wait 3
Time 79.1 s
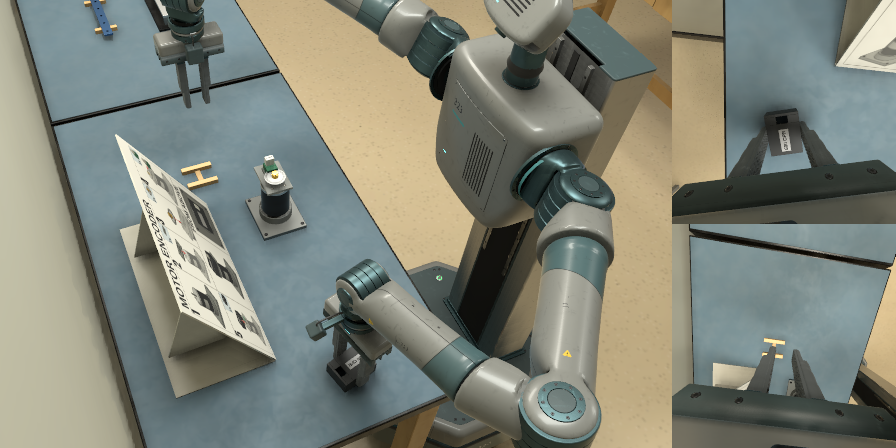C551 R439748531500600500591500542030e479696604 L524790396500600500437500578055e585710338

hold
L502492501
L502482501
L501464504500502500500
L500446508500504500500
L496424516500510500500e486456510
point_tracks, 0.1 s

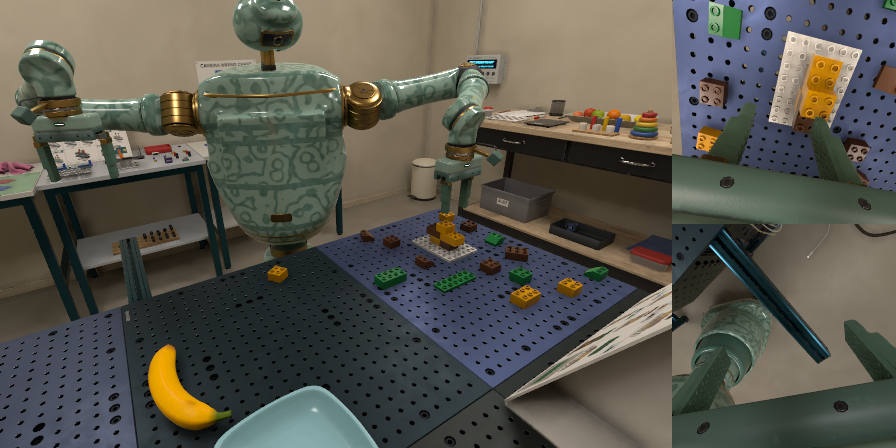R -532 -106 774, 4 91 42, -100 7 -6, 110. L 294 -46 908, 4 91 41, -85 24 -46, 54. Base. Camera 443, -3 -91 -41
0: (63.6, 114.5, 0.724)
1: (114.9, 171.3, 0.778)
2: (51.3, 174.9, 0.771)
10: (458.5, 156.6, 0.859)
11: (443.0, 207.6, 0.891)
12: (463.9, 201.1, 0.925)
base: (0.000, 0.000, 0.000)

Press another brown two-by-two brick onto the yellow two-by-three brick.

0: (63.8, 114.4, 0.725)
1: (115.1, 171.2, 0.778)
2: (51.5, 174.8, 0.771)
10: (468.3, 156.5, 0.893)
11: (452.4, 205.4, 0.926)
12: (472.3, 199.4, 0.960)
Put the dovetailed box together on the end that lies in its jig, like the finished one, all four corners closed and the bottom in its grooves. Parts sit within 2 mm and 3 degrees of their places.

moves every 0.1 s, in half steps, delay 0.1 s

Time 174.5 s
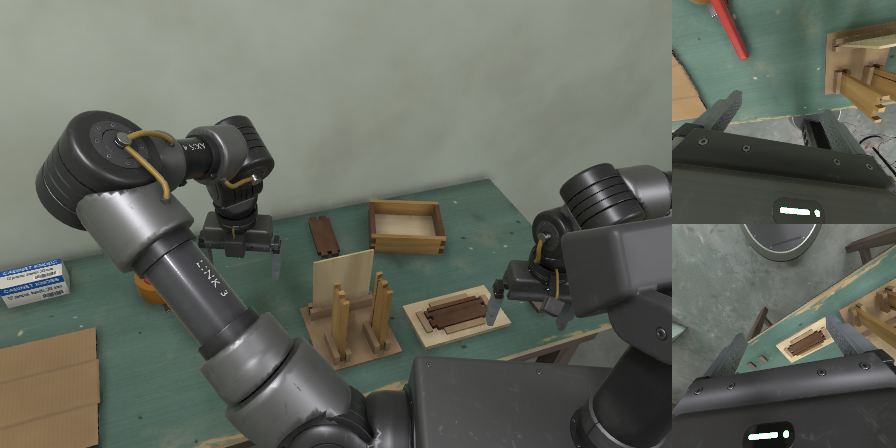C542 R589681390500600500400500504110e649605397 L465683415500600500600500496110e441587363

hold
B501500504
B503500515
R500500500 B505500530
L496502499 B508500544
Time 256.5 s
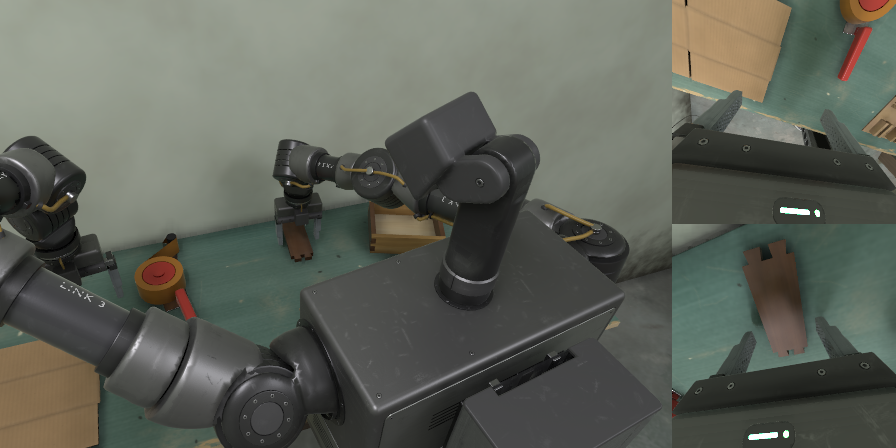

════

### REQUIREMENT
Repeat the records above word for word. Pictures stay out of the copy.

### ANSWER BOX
wait 3
Time 79.1 s
C551 R439748531500600500591500542030e479696604 L524790396500600500437500578055e585710338

hold
L502492501
L502482501
L501464504500502500500
L500446508500504500500
L496424516500510500500e486456510
point_tracks, 0.1 s

R -532 -106 774, 4 91 42, -100 7 -6, 110. L 294 -46 908, 4 91 41, -85 24 -46, 54. Base. Camera 443, -3 -91 -41
0: (63.6, 114.5, 0.724)
1: (114.9, 171.3, 0.778)
2: (51.3, 174.9, 0.771)
10: (458.5, 156.6, 0.859)
11: (443.0, 207.6, 0.891)
12: (463.9, 201.1, 0.925)
base: (0.000, 0.000, 0.000)

Press another brown two-by-two brick onto the yellow two-by-three brick.

0: (63.8, 114.4, 0.725)
1: (115.1, 171.2, 0.778)
2: (51.5, 174.8, 0.771)
10: (468.3, 156.5, 0.893)
11: (452.4, 205.4, 0.926)
12: (472.3, 199.4, 0.960)
Put the dovetailed box together on the end that lies in its jig, like the finished one, all four corners closed and the bottom in its grooves. Parts sit within 2 mm and 3 degrees of their places.

moves every 0.1 s, in half steps, delay 0.1 s

Time 174.5 s
C542 R589681390500600500400500504110e649605397 L465683415500600500600500496110e441587363

hold
B501500504
B503500515
R500500500 B505500530
L496502499 B508500544
Time 256.5 s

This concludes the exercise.